Рудольф Боккельмаы, один из самых знаменитых исполнителей опер Вагнера, говорит о встрече с Тосканини в Байрейте:
«Разумеется, у нас проходили репетиции за роялем с Тосканини. Они были очень трудными, потому что маэстро требовал петь в полный голос. Репетируя, он был необыкновенно собран. Я встречался со многими дирижерами первоклассных оркестров и должен отметить, что Тосканини самый объективный из них. Верность партитуре являлась основой интерпретации. Его требования граничили с педантичностью: он не терпел ни малейшей ритмической неточности. Отбивая палочкой такт и указывая в ноты, маэстро повторял: „Hier steht, hier steht“ („Здесь написано, здесь написано“). Он не говорил по-немецки, но эти два слова знал. С певцами, которые забывали его замечания, он обходился очень резко. Но если все шло хорошо и он был доволен нами, завязывалась дружеская беседа. Он рассказывал о Верди, о Рихарде Вагнере: „C'est mon grand maitre“ („Это мой великий учитель“). Маэстро говорил, что многим обязан Вагнеру. Мы узнали, что, выступая в Байрейте, Тосканини полностью отказался от гонорара. Он очень хотел дирижировать в Байрейте, городе Вагнера, считая работу там чрезвычайно важной для себя».

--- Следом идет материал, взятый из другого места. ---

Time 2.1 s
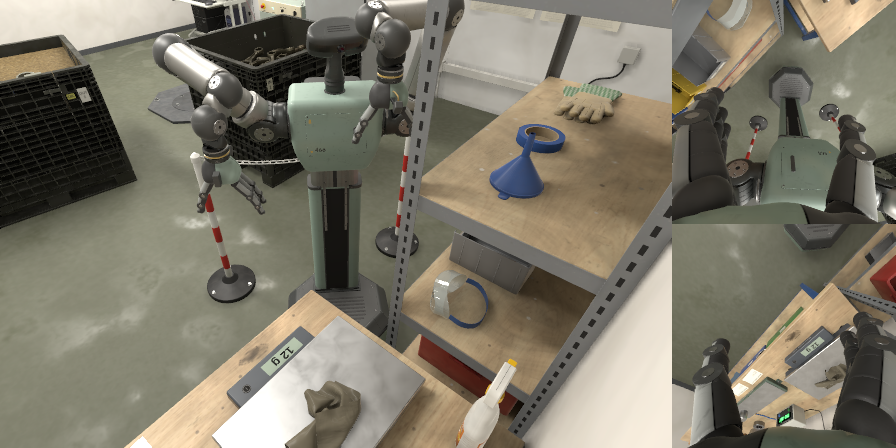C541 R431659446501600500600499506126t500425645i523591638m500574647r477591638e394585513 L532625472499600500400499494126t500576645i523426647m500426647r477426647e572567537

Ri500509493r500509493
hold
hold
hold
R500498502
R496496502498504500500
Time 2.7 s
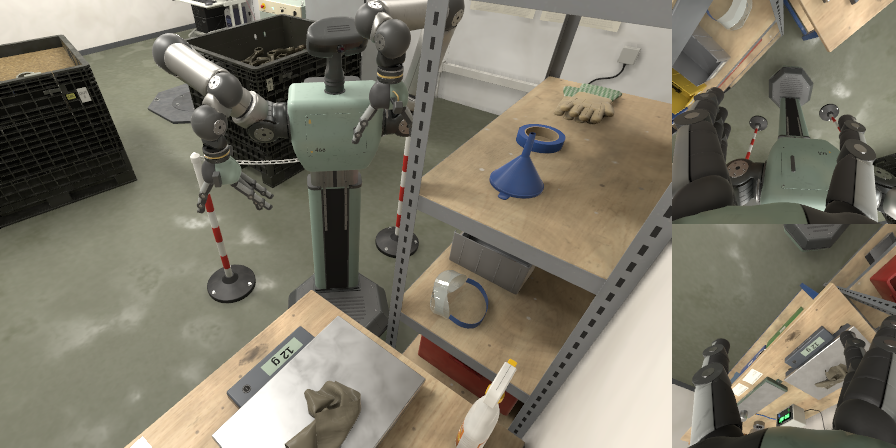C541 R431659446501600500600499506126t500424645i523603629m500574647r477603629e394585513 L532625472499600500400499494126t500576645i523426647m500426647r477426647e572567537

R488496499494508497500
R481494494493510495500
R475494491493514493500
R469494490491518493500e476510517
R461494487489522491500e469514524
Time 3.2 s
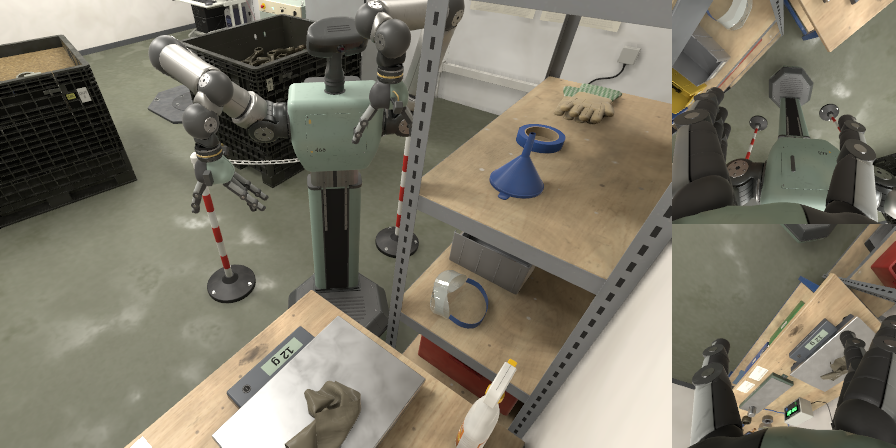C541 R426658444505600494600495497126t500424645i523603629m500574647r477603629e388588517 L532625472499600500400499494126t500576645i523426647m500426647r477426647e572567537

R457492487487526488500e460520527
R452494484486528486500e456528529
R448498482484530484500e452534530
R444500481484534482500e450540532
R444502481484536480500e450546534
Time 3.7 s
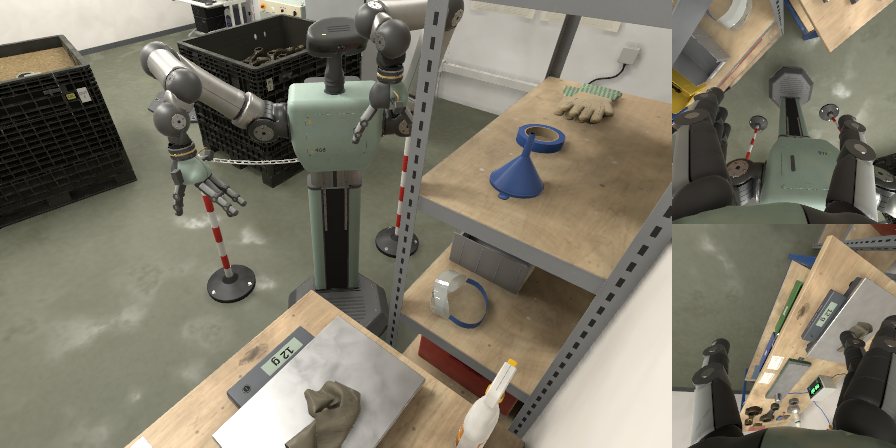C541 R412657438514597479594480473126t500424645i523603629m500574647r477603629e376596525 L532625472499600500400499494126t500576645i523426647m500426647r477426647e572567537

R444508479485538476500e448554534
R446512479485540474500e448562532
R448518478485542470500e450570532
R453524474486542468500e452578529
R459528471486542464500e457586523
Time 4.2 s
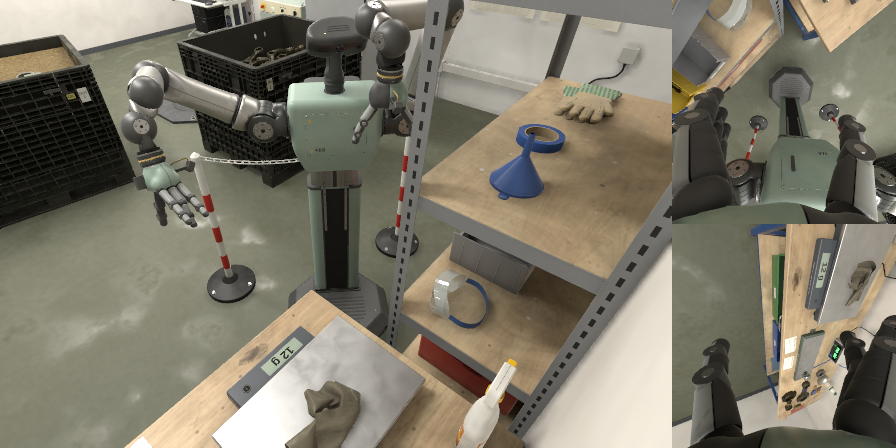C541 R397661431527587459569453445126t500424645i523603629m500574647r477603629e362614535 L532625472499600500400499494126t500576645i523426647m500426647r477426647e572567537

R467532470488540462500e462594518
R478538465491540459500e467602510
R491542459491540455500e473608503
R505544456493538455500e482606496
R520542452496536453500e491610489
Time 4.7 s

В Зальцбурге в 1937 году Тосканини ставил «Фальстафа». С этой постановкой связано имя знаменитой певицы сопрано Марии Канилья, которая до того времени ни разу не встречалась с маэстро:
«Я всегда очень огорчалась, когда меня спрашивали: „Синьорина, вы пели когда-нибудь с Тосканини?“ – а я вынуждена была отвечать: „Нет“. Этот вопрос мне задавали почти каждый вечер… Мне стало казаться, что в моей карьере упущено что-то такое, без чего она не может развиваться легко и свободно. В 1939 году я пела на открытии сезона в „Метрополитен“, а когда вернулась в июле в Италию и отдыхала с семьей в Виареджо, однажды получила телеграмму из Зальцбурга: „Прошу телеграфировать согласие петь субботу вечером „Фальстафа“ под моим управлением. Тосканини“.